Researchers from the Toyota Research Institute, Columbia University, and MIT have successfully trained robots to perform new tasks quickly using a technique called imitation learning combined with generative AI. They have made strides in expanding generative AI technology beyond text, images, and videos into the realm of robot movements.
Other companies, such as Covariant, have also utilized generative AI in their robotics projects. Covariant’s RFM-1 model is multimodal, capable of interpreting prompts in various forms such as text, images, videos, robot instructions, or measurements. This technology enables robots to understand instructions and generate corresponding images or videos.
One key factor in enhancing robot skills is the availability of data.

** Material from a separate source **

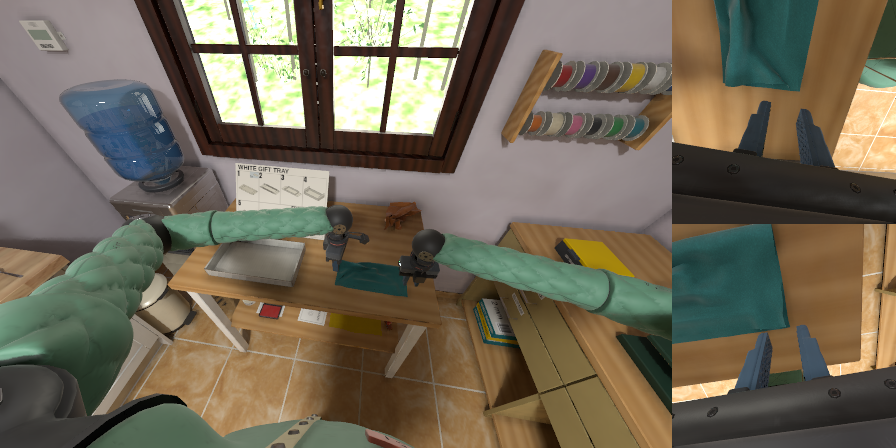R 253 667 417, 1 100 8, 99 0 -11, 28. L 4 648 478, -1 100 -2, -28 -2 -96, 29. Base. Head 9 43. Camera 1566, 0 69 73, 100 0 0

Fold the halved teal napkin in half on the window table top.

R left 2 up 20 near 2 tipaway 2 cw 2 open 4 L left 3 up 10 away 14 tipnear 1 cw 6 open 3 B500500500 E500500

While large AI models like GPT-4 benefit from vast amounts of internet data, robots require specific data collected for their use. Initiatives like the Open X-Embodiment Collaboration by Google DeepMind aim to address this issue by collecting data from various robots to enhance their learning capabilities.
Recent studies have shown that increased data leads to smarter robots. Researchers developed the RT-X model, available for local use or web access, which was pretrained with internet data to build a foundational visual understanding. When tested on different robots, the RT-X model demonstrated a 50% increase in successful skill acquisition compared to individual lab-developed systems.
For further insights, check out the full story.
Deeper Learning
Generative AI has the potential to transform cherished memories into realistic photos that never existed.
Take Maria, for example, who grew up in Barcelona during the 1940s. Her childhood memories of her father are clear, including visiting him in a neighbor’s apartment overlooking a prison where he was held for political reasons. While no photo exists of Maria on that balcony, she can now experience a simulated memory-based reconstruction through generative AI.